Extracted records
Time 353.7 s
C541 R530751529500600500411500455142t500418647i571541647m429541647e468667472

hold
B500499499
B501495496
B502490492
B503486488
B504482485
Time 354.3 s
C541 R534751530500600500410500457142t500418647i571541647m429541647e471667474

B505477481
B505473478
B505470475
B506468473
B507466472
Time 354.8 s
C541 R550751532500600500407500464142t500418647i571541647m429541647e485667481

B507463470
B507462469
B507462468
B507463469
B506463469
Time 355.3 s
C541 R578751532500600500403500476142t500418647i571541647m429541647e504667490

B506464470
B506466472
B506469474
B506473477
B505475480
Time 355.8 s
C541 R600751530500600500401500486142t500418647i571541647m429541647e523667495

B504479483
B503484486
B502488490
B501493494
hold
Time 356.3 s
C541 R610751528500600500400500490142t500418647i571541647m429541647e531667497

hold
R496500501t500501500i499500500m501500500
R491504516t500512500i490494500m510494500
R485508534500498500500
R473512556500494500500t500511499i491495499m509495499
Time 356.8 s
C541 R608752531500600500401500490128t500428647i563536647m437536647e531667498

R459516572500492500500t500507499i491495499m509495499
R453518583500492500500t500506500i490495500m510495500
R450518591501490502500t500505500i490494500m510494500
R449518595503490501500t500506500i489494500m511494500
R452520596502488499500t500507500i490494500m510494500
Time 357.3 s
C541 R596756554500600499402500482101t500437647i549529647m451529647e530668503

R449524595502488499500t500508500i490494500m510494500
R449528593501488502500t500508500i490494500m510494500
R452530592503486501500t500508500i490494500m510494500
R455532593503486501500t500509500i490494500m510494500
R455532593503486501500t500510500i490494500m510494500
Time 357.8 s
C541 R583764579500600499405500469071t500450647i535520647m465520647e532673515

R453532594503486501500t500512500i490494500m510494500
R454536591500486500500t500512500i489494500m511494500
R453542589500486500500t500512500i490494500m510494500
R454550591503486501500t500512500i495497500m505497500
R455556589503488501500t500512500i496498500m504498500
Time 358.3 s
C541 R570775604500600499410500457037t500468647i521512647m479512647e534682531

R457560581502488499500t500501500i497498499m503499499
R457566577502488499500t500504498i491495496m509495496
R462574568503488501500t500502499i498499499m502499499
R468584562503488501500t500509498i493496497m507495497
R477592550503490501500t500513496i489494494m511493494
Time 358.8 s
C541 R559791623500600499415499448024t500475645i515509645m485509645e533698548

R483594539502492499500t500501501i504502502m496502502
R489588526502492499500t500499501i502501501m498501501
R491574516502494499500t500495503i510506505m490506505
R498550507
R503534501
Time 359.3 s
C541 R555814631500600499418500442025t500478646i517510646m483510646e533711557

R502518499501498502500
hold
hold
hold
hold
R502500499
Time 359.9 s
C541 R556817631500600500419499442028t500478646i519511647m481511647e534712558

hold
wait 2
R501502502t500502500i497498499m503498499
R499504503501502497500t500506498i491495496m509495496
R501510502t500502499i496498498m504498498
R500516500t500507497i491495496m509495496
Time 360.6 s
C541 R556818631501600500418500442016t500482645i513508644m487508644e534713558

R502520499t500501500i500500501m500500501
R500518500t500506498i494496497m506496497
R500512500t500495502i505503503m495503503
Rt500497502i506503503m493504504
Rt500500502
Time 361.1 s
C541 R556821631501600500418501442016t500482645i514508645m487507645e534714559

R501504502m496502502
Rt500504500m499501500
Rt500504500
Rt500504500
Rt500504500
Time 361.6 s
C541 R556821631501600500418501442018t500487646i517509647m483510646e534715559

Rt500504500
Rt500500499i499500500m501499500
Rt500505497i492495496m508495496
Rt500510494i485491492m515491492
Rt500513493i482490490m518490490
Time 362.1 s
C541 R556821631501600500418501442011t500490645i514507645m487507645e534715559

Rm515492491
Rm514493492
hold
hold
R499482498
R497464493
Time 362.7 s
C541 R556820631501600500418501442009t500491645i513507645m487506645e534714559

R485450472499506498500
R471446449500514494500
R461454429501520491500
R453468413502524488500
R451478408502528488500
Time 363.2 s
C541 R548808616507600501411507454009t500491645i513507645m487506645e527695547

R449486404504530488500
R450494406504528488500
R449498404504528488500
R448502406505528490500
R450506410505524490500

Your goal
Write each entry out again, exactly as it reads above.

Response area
Time 353.7 s
C541 R530751529500600500411500455142t500418647i571541647m429541647e468667472

hold
B500499499
B501495496
B502490492
B503486488
B504482485
Time 354.3 s
C541 R534751530500600500410500457142t500418647i571541647m429541647e471667474

B505477481
B505473478
B505470475
B506468473
B507466472
Time 354.8 s
C541 R550751532500600500407500464142t500418647i571541647m429541647e485667481

B507463470
B507462469
B507462468
B507463469
B506463469
Time 355.3 s
C541 R578751532500600500403500476142t500418647i571541647m429541647e504667490

B506464470
B506466472
B506469474
B506473477
B505475480
Time 355.8 s
C541 R600751530500600500401500486142t500418647i571541647m429541647e523667495

B504479483
B503484486
B502488490
B501493494
hold
Time 356.3 s
C541 R610751528500600500400500490142t500418647i571541647m429541647e531667497

hold
R496500501t500501500i499500500m501500500
R491504516t500512500i490494500m510494500
R485508534500498500500
R473512556500494500500t500511499i491495499m509495499
Time 356.8 s
C541 R608752531500600500401500490128t500428647i563536647m437536647e531667498

R459516572500492500500t500507499i491495499m509495499
R453518583500492500500t500506500i490495500m510495500
R450518591501490502500t500505500i490494500m510494500
R449518595503490501500t500506500i489494500m511494500
R452520596502488499500t500507500i490494500m510494500
Time 357.3 s
C541 R596756554500600499402500482101t500437647i549529647m451529647e530668503

R449524595502488499500t500508500i490494500m510494500
R449528593501488502500t500508500i490494500m510494500
R452530592503486501500t500508500i490494500m510494500
R455532593503486501500t500509500i490494500m510494500
R455532593503486501500t500510500i490494500m510494500
Time 357.8 s
C541 R583764579500600499405500469071t500450647i535520647m465520647e532673515

R453532594503486501500t500512500i490494500m510494500
R454536591500486500500t500512500i489494500m511494500
R453542589500486500500t500512500i490494500m510494500
R454550591503486501500t500512500i495497500m505497500
R455556589503488501500t500512500i496498500m504498500
Time 358.3 s
C541 R570775604500600499410500457037t500468647i521512647m479512647e534682531

R457560581502488499500t500501500i497498499m503499499
R457566577502488499500t500504498i491495496m509495496
R462574568503488501500t500502499i498499499m502499499
R468584562503488501500t500509498i493496497m507495497
R477592550503490501500t500513496i489494494m511493494
Time 358.8 s
C541 R559791623500600499415499448024t500475645i515509645m485509645e533698548

R483594539502492499500t500501501i504502502m496502502
R489588526502492499500t500499501i502501501m498501501
R491574516502494499500t500495503i510506505m490506505
R498550507
R503534501
Time 359.3 s
C541 R555814631500600499418500442025t500478646i517510646m483510646e533711557

R502518499501498502500
hold
hold
hold
hold
R502500499
Time 359.9 s
C541 R556817631500600500419499442028t500478646i519511647m481511647e534712558

hold
wait 2
R501502502t500502500i497498499m503498499
R499504503501502497500t500506498i491495496m509495496
R501510502t500502499i496498498m504498498
R500516500t500507497i491495496m509495496
Time 360.6 s
C541 R556818631501600500418500442016t500482645i513508644m487508644e534713558

R502520499t500501500i500500501m500500501
R500518500t500506498i494496497m506496497
R500512500t500495502i505503503m495503503
Rt500497502i506503503m493504504
Rt500500502
Time 361.1 s
C541 R556821631501600500418501442016t500482645i514508645m487507645e534714559

R501504502m496502502
Rt500504500m499501500
Rt500504500
Rt500504500
Rt500504500
Time 361.6 s
C541 R556821631501600500418501442018t500487646i517509647m483510646e534715559

Rt500504500
Rt500500499i499500500m501499500
Rt500505497i492495496m508495496
Rt500510494i485491492m515491492
Rt500513493i482490490m518490490
Time 362.1 s
C541 R556821631501600500418501442011t500490645i514507645m487507645e534715559

Rm515492491
Rm514493492
hold
hold
R499482498
R497464493
Time 362.7 s
C541 R556820631501600500418501442009t500491645i513507645m487506645e534714559

R485450472499506498500
R471446449500514494500
R461454429501520491500
R453468413502524488500
R451478408502528488500
Time 363.2 s
C541 R548808616507600501411507454009t500491645i513507645m487506645e527695547

R449486404504530488500
R450494406504528488500
R449498404504528488500
R448502406505528490500
R450506410505524490500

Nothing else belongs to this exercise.